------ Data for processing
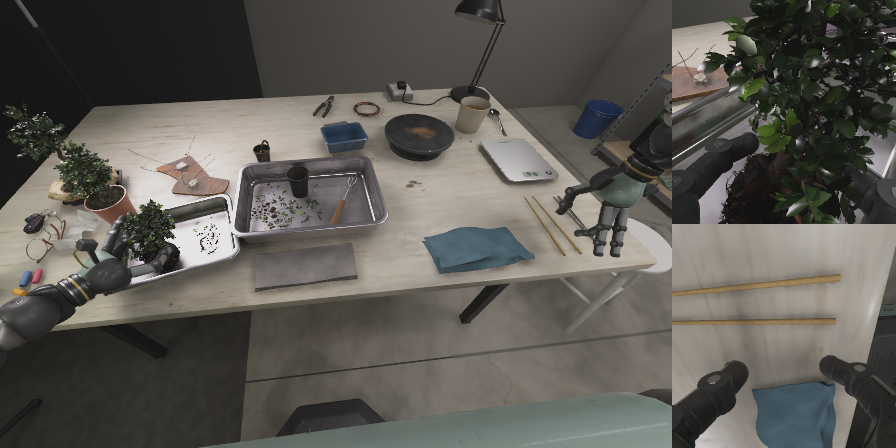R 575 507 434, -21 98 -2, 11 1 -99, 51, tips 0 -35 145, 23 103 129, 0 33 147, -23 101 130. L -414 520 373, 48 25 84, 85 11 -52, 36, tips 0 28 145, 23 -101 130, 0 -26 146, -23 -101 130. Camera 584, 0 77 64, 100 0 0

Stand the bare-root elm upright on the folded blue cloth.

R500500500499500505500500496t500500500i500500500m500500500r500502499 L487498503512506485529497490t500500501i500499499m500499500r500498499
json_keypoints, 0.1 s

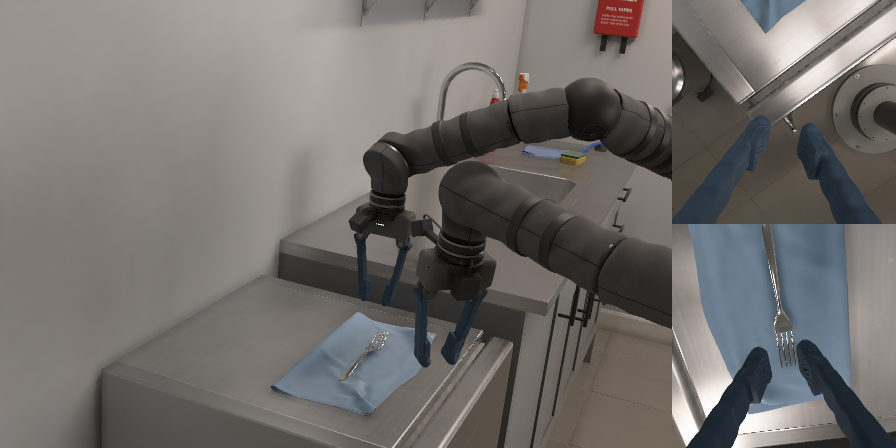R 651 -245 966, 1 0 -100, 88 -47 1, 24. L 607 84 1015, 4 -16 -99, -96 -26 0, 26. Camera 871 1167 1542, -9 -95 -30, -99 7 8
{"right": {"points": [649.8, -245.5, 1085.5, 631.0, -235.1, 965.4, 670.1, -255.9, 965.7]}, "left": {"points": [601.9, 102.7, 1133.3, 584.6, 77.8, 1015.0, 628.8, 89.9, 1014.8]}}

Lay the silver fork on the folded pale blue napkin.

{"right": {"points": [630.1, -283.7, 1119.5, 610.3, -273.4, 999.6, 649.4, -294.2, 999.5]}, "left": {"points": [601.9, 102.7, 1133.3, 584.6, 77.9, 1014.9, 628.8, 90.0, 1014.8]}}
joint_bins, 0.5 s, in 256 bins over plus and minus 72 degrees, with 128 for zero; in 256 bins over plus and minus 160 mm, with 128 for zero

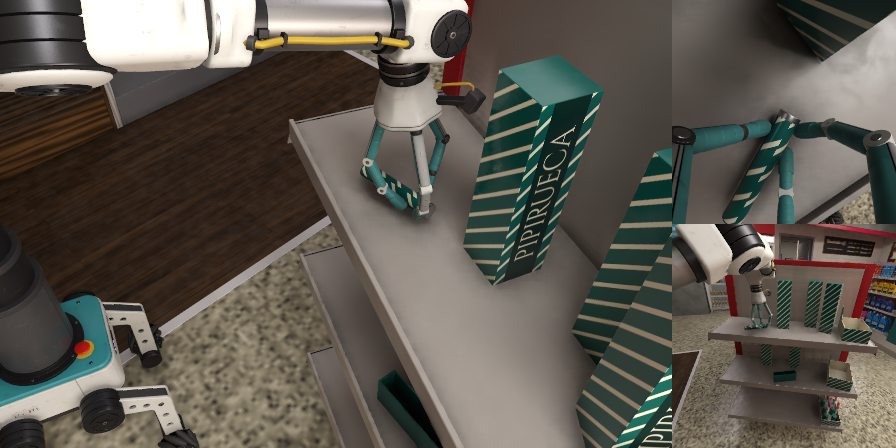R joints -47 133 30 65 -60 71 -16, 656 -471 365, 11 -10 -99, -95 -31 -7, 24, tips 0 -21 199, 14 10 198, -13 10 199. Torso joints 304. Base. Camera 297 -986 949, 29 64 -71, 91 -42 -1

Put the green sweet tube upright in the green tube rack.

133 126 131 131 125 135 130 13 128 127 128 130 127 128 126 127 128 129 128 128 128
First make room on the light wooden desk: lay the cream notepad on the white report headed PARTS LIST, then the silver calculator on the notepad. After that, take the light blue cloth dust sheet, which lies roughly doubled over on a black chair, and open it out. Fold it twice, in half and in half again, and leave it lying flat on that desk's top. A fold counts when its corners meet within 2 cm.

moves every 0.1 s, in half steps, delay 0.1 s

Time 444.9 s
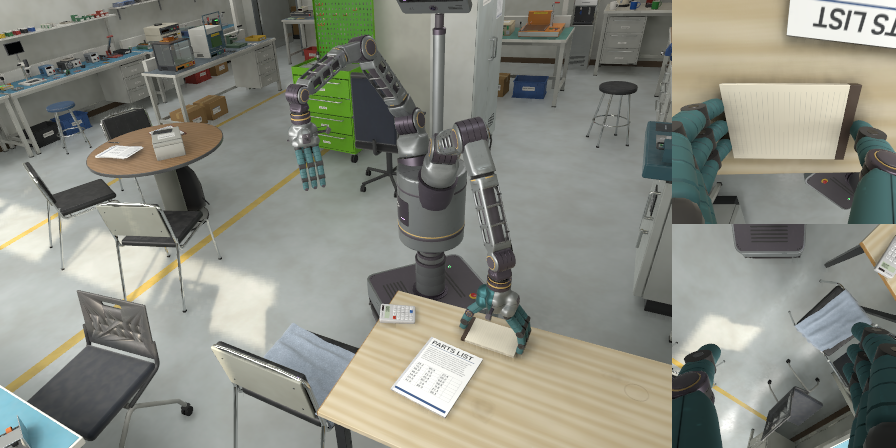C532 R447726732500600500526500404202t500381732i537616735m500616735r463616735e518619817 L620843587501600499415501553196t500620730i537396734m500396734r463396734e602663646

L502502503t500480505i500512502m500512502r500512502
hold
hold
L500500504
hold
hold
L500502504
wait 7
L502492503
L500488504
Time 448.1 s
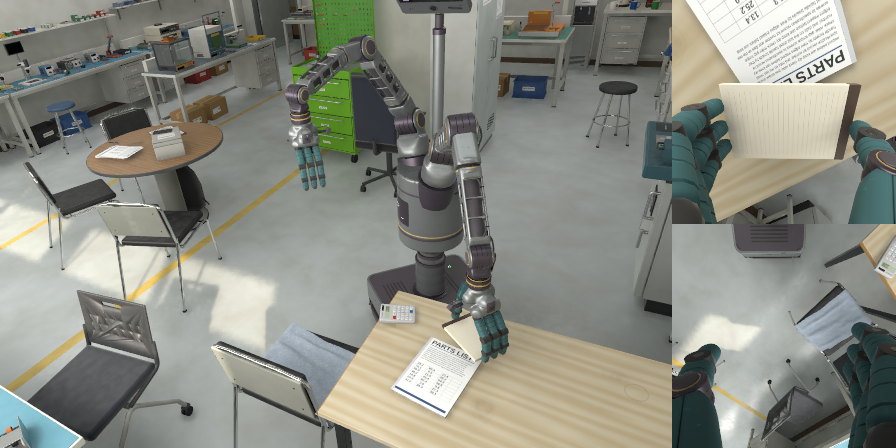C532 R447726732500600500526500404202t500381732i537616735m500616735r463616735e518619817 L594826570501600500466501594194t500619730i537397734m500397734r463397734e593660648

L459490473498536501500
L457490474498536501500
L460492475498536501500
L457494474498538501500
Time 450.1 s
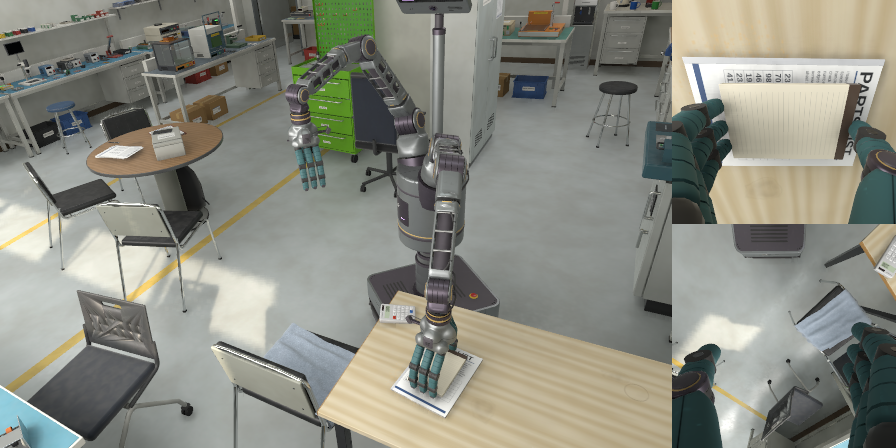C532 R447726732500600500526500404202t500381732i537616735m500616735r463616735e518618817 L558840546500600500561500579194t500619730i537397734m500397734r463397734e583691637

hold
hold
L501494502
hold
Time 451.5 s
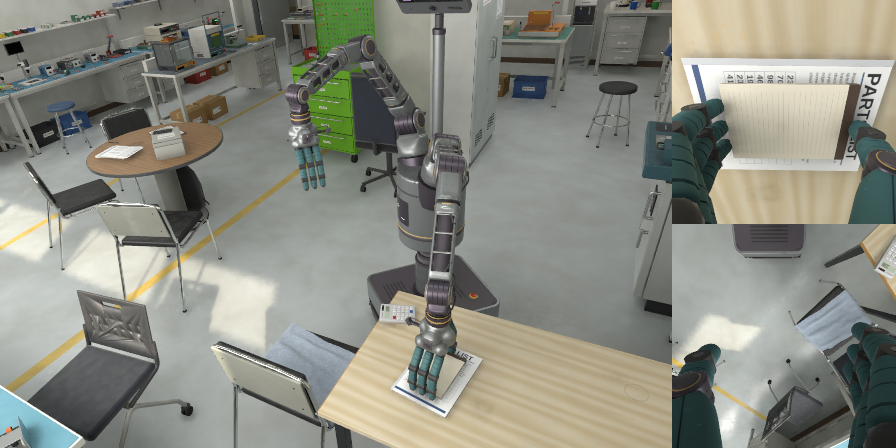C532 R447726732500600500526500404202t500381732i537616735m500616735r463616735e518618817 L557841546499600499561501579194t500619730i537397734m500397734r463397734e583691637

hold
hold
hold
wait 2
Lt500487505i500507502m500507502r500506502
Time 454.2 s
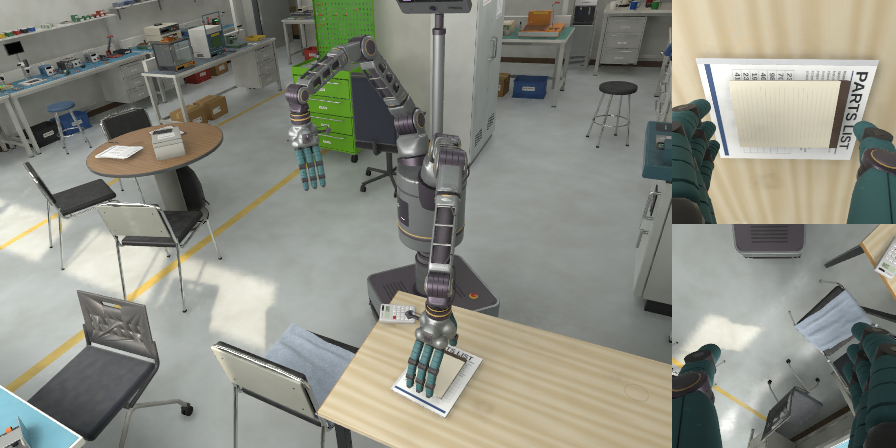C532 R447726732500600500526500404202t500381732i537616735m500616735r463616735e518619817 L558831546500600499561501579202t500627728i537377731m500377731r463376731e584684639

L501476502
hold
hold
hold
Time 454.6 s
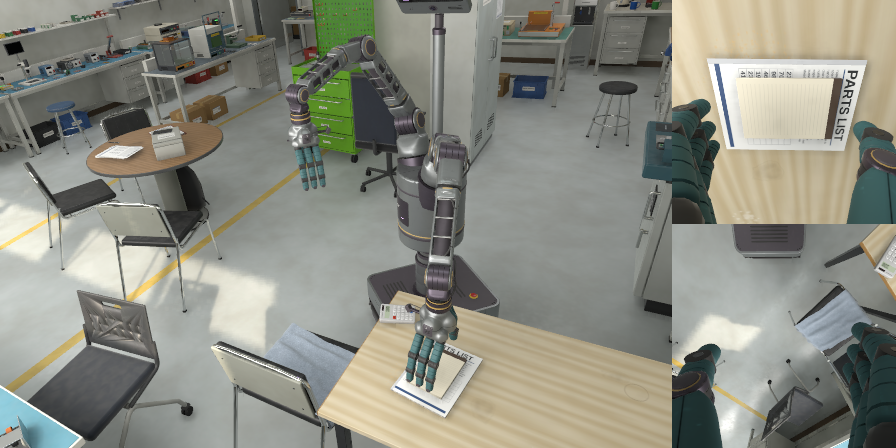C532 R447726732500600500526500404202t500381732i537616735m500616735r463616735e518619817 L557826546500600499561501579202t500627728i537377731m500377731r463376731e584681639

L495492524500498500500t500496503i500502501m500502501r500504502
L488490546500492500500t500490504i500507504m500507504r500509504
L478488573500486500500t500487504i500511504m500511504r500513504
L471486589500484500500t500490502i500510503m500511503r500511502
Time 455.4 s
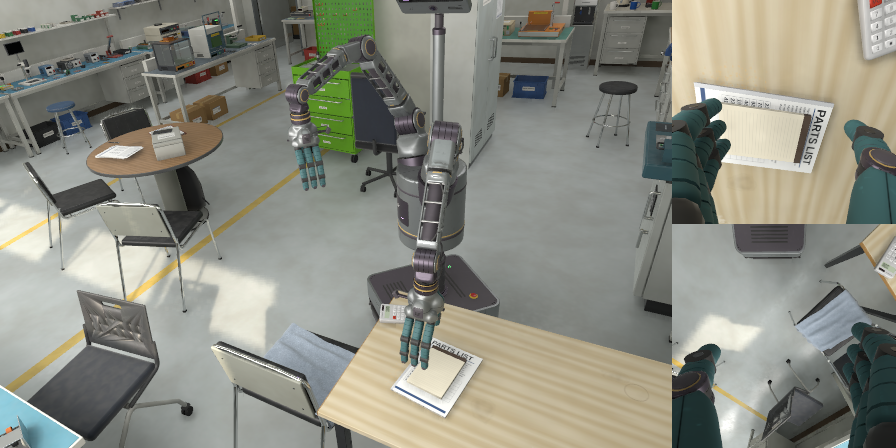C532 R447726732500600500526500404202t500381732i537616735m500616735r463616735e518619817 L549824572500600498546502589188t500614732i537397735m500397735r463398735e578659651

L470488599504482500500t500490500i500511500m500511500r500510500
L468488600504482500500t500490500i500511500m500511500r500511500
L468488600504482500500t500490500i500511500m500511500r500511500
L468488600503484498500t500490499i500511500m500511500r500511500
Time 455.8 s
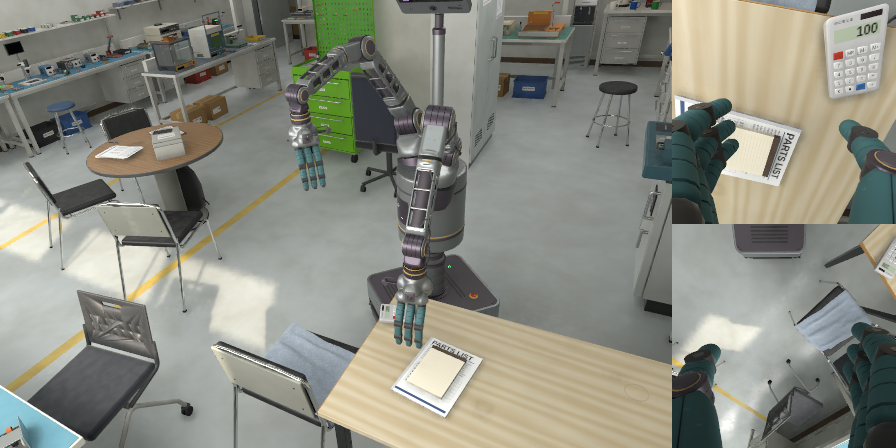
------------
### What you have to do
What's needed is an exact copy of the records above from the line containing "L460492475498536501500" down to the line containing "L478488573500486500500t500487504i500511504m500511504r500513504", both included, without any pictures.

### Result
L460492475498536501500
L457494474498538501500
Time 450.1 s
C532 R447726732500600500526500404202t500381732i537616735m500616735r463616735e518618817 L558840546500600500561500579194t500619730i537397734m500397734r463397734e583691637

hold
hold
L501494502
hold
Time 451.5 s
C532 R447726732500600500526500404202t500381732i537616735m500616735r463616735e518618817 L557841546499600499561501579194t500619730i537397734m500397734r463397734e583691637

hold
hold
hold
wait 2
Lt500487505i500507502m500507502r500506502
Time 454.2 s
C532 R447726732500600500526500404202t500381732i537616735m500616735r463616735e518619817 L558831546500600499561501579202t500627728i537377731m500377731r463376731e584684639

L501476502
hold
hold
hold
Time 454.6 s
C532 R447726732500600500526500404202t500381732i537616735m500616735r463616735e518619817 L557826546500600499561501579202t500627728i537377731m500377731r463376731e584681639

L495492524500498500500t500496503i500502501m500502501r500504502
L488490546500492500500t500490504i500507504m500507504r500509504
L478488573500486500500t500487504i500511504m500511504r500513504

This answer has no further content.